What is an Angel Investor?

Angel investors bring more than just funding to your start-up. They often also offer additional support, like a professional network to tap into and business expertise, that could be crucial to getting your business off the ground.

Jeff Salway, Connor Campbell Last updated on 21 April 2022.
What is an Angel Investor?

Whether you are looking to expand, clear debts, boost your cash flow, invest in new equipment or take advantage of specific opportunities, the question of finance and how to get it is rarely far away for small and medium-sized businesses.

A loan from a bank or a building society will often be the starting point. But there are other options worth considering too, especially for relatively new businesses. These include turning to angel investors.

Below we dig into what an angel investor is, how they work, and what to be aware of before considering them for funding.

Angel investor meaning

Angel investors are typically wealthy individuals who want to generate decent investment returns by helping out small, private, enterprises.

They can either invest on their own, as part of a group called an ‘angels syndicate’ or through equity crowdfunding platforms, where their money is deployed along with that of other investors.

They are sometimes referred to as seed investors, as they tend to favour start-up businesses needing an injection of capital to get off the ground.

How angel investing works

The main form of support that angel investors offer is a sum of money in return for a stake in the business. This could either be through your business immediately offering them ownership equity, or convertible debt that will later become stock.

It’s not just about money though. Angel investors will often be individuals with experience in supporting, leading or building up businesses, so they can also bring value through their experience, knowledge and the potential contacts they can access.

This isn’t guaranteed, however. Some angel investors may choose to remain ‘silent’, leaving you to run your business without assistance, and free to sell up when they see fit. Collaborating with an angel investor is different to finding a new business partner, who will likely be more invested in the long-term performance of your business.

Angel investors vs venture capitalists

While both angel investors and venture capitalists invest money into businesses in exchange for equity, there are significant differences to be aware of.


Angel investing

Venture capital

Who is investing?

An individual investor, though sometimes a group of individuals called an ‘angel syndicate’

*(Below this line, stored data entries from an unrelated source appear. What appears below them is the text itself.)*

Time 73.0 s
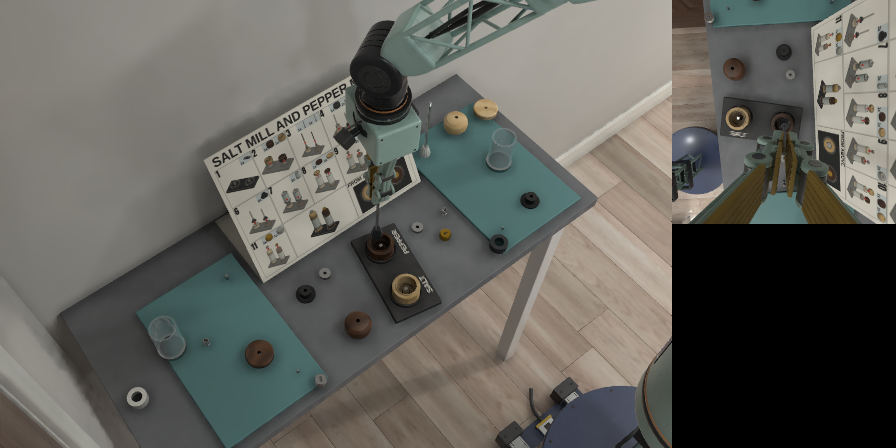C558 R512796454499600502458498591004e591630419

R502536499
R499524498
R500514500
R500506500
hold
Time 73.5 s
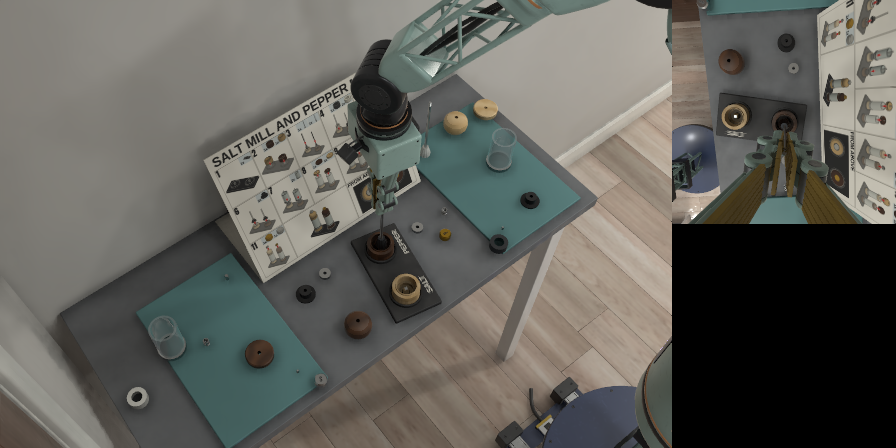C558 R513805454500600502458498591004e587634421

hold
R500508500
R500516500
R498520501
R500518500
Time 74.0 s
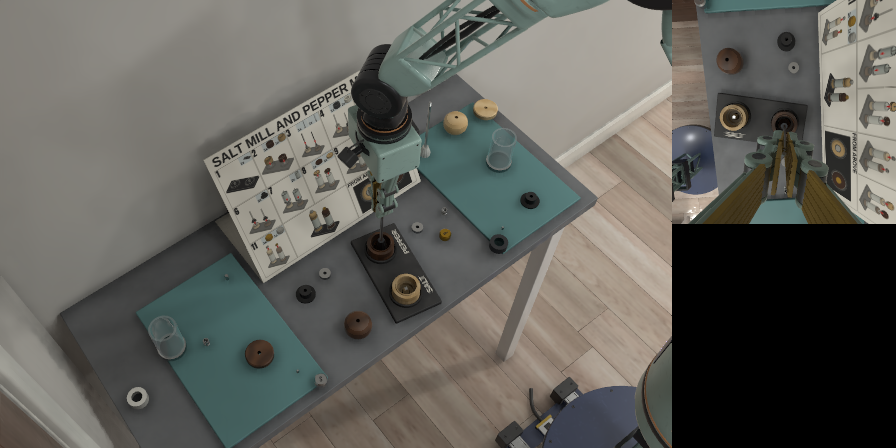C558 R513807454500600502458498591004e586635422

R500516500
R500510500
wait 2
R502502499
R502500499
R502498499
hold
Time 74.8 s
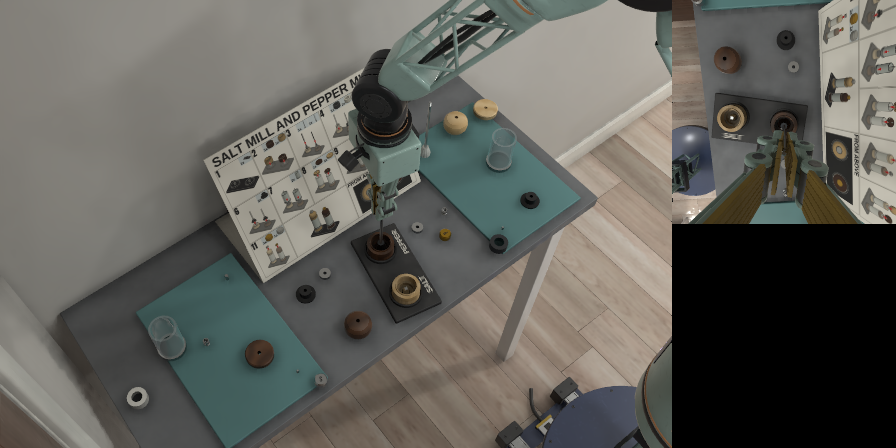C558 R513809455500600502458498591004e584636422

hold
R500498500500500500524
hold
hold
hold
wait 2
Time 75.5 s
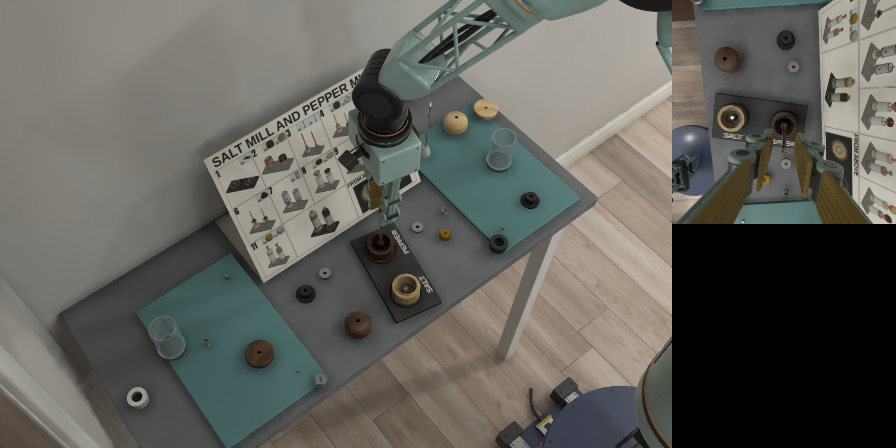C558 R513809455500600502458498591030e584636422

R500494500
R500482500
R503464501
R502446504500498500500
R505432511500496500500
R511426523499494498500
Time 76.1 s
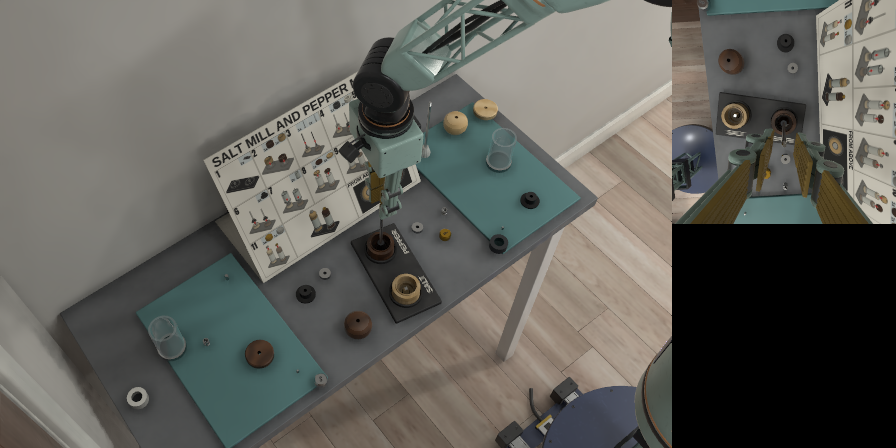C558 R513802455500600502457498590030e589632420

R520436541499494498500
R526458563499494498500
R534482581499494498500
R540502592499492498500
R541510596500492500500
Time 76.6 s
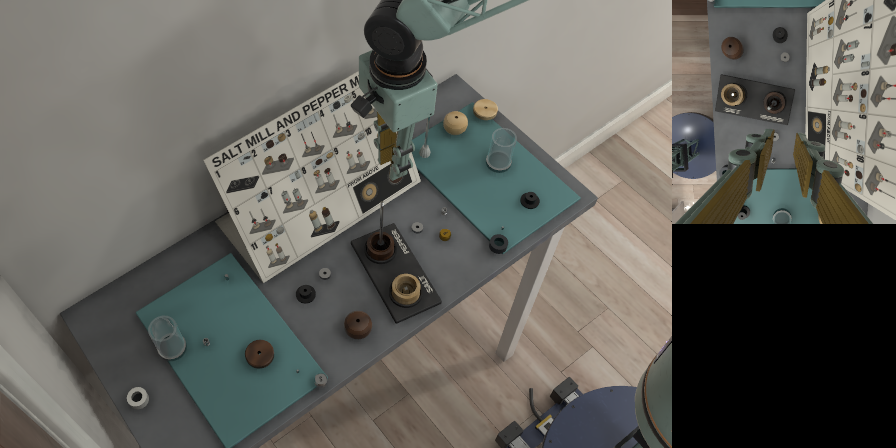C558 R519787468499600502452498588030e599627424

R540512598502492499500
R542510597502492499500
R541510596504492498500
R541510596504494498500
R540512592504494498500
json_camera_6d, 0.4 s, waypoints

Usually an entire firm, including private investors and board members

How much is being invested?

Normally offer ‘seed funding’, between £15,000 and £500,000

Significant, multi-million-pound investment

Who is being invested in?

Typically early-stage businesses, such as start-ups

More established businesses with a longer trading history, though start-ups with strong long-term potential may be able to access venture capital

How are they motivated?

By profit, but also potentially because they find aiding early-stage businesses rewarding; they want to give back; or they want to support causes they are passionate about

Purely by profit, and the return on the initial investment

How will they be involved?

Can provide expertise and assistance. How personally involved they are with your business will depend on the terms of your arrangement, and the individuals themselves

Will often want a controlling stake, such as a seat on the board of directors, and typically play an active role in how your business is run

What questions might an angel investor ask?

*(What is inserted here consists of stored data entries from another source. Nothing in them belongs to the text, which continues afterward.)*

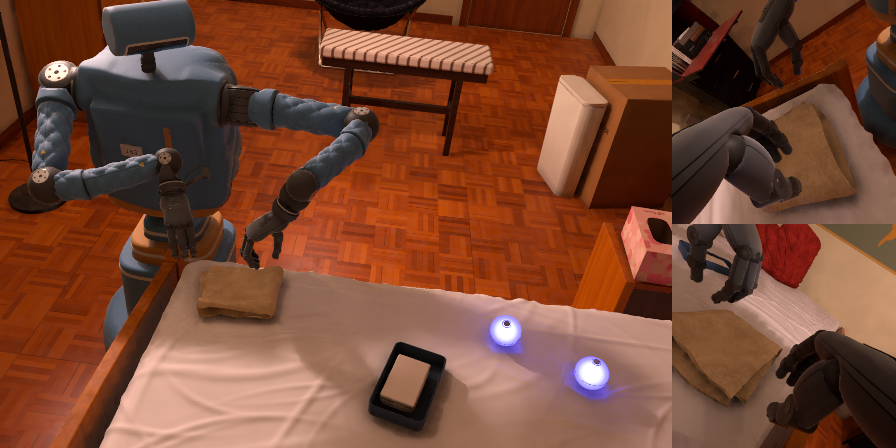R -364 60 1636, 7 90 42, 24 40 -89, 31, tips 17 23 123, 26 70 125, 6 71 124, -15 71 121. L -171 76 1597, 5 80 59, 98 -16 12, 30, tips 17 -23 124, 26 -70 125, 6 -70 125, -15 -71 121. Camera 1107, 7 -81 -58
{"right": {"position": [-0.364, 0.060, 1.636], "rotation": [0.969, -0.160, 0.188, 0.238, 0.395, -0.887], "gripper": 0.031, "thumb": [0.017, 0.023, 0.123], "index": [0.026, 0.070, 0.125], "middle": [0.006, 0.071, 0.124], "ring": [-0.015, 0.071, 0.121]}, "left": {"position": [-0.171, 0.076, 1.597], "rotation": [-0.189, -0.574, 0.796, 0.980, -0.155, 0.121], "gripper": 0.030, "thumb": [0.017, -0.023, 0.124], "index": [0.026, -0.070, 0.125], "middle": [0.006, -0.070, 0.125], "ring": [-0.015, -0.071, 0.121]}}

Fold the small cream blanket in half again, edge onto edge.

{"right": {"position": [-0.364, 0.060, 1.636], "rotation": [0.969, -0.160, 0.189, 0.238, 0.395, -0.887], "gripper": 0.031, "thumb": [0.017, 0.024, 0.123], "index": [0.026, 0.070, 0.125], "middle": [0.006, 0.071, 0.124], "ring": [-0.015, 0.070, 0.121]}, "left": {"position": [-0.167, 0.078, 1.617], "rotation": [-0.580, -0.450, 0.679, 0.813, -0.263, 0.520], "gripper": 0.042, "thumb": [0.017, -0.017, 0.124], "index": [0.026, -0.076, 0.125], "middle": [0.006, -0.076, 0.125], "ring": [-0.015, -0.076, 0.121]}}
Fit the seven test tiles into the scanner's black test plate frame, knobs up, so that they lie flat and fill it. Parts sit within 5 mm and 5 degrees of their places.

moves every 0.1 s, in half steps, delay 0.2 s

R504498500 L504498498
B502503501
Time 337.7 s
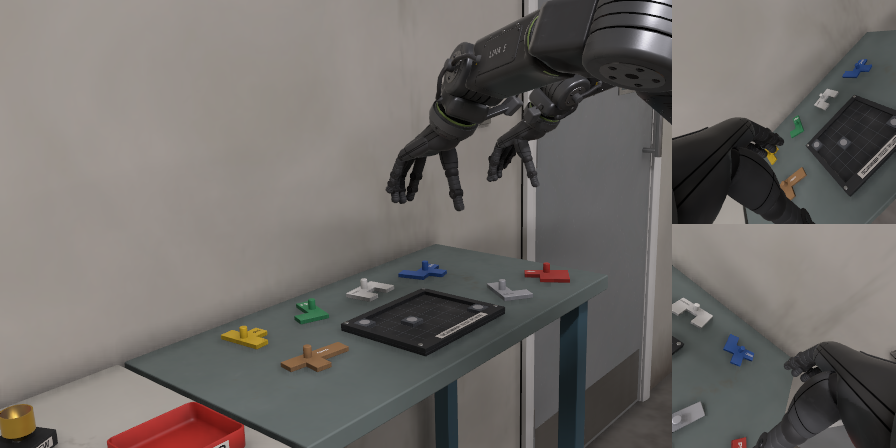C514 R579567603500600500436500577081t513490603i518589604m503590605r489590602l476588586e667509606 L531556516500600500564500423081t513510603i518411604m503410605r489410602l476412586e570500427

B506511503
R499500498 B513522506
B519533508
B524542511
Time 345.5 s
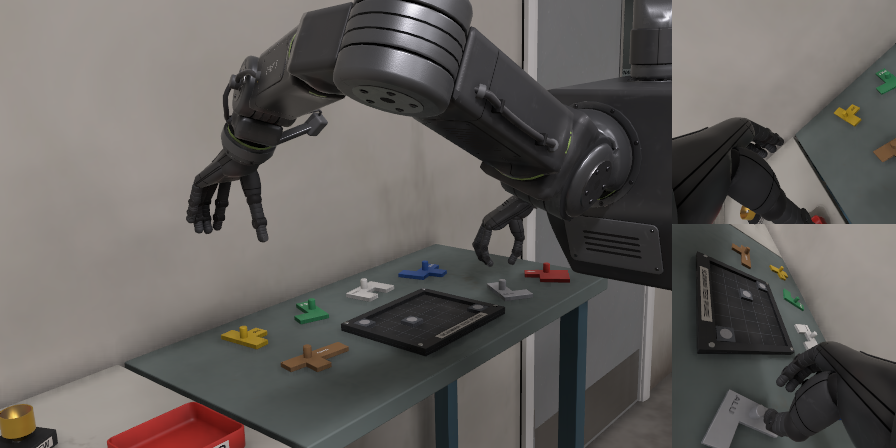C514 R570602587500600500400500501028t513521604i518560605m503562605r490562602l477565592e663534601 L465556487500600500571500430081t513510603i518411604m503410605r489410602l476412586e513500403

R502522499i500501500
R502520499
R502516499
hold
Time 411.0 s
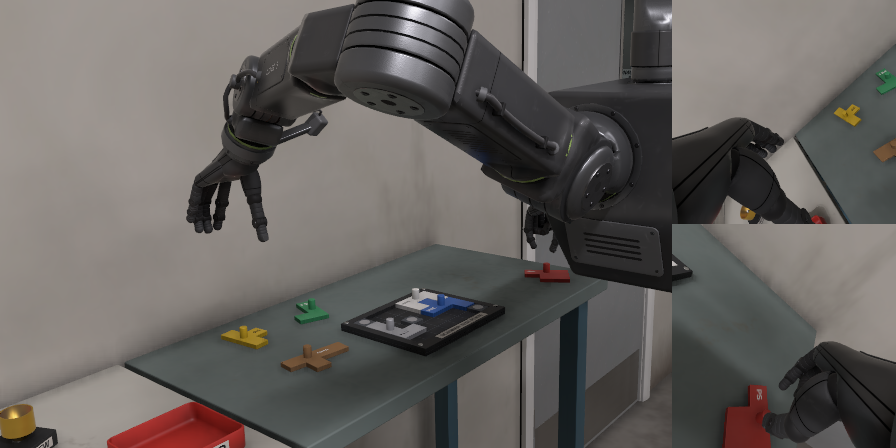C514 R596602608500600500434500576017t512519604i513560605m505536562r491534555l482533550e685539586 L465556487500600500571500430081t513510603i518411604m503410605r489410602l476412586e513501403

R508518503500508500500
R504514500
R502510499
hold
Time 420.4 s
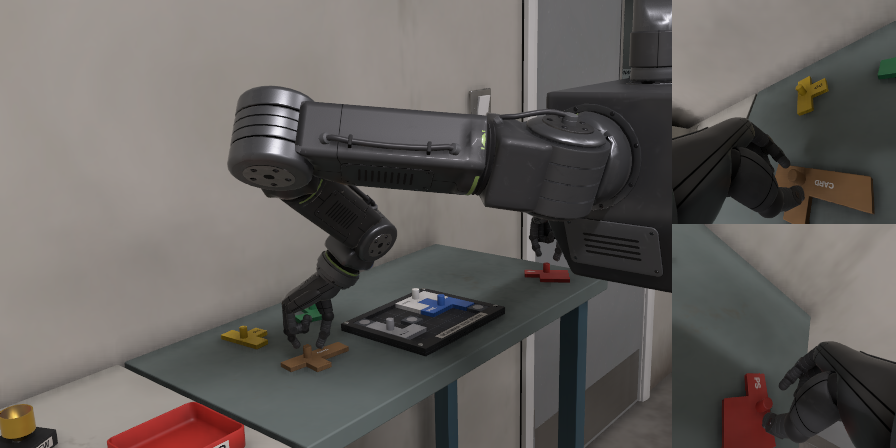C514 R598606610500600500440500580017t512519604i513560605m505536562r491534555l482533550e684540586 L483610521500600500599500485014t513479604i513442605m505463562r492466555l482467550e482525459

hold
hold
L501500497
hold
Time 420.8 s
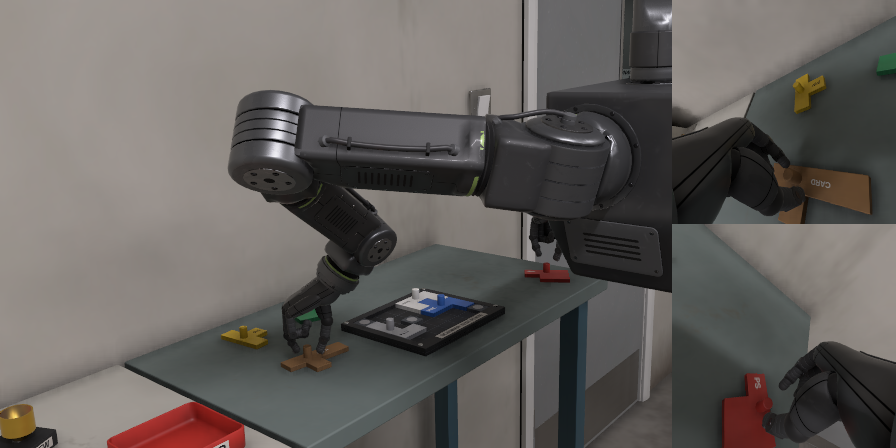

Angel investors usually invest in early-stage businesses where there is a risk of not getting their money back. They will want to establish a firm understanding of your business model, your aspirations, how you intend to build the business, the market research you have carried out and your own commitment to the journey.

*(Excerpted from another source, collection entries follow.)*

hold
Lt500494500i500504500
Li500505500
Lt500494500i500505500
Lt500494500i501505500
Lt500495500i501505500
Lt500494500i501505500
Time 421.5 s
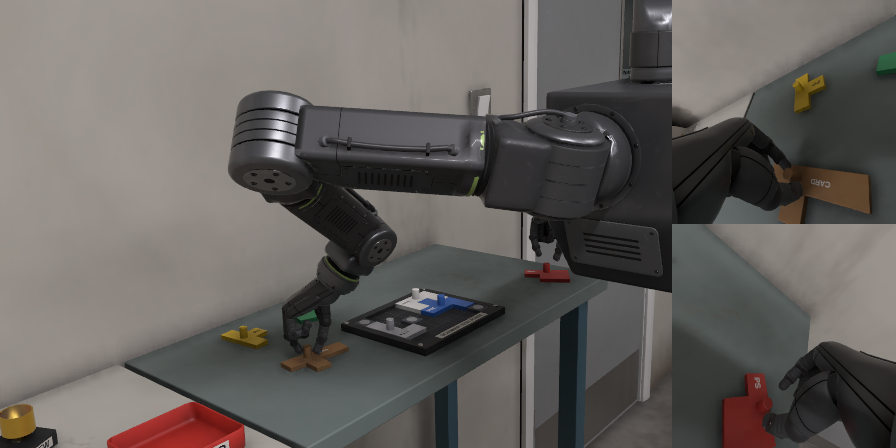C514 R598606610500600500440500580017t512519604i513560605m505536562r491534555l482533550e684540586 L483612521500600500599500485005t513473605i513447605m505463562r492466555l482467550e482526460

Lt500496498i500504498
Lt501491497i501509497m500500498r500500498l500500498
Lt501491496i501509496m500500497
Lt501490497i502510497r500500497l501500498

They will also want to review your financial situation, which will likely involve exploring your cash flow, your projections for the coming business years, the cost of customer acquisition and how the proceeds of the fundraising will be used, among other factors.

In this sense, although angel investing differs from traditional financing options such as business loans, you will still need a similar level of preparedness when approaching both types of funding.

How can I find an angel investor?

Once you have set out exactly what you need from an investor and the issues they can help you with, there are several ways to start searching.

There are numerous online platforms that can help you find an angel investor, or angel investor networks, including LinkedIn, angel investor communities such as the Angel Investment Network and the various equity crowdfunding platforms available. You can subscribe for free to the UK Business Angels Association, the trade body for angels and early investing for guides and its membership directory.

Advantages and disadvantages of angel investors

As with any form of business funding, there are advantages and disadvantages to consider.

The advantages include:

  • the greater risk that angel investors may be prepared to take on in pursuit of returns, compared to a bank, for example
  • their knowledge and experience
  • networks they can provide access to
  • the fact that you don’t have a loan to repay (instead, they will take a stake in your business)

There are flipsides to each of those points, however. These include:

  • As well as taking a stake, investors may also want a say in the business and how their funding is used, potentially reducing your control over the operation. Their stake could also end up being worth a lot more than a loan that you would have repaid.
  • There may be a lot of pressure to produce the returns the investors want.

» COMPARE: Start-up business loans

What other funding options could I consider?

Angel investors can be used in addition to other types of funding, not just instead of them. Alternative sources of business funding range from bank and building society loans (both short- and long-term), government grants, rolling credit facilities, asset financing and venture capital funding.

Each has different criteria and a range of pros and cons.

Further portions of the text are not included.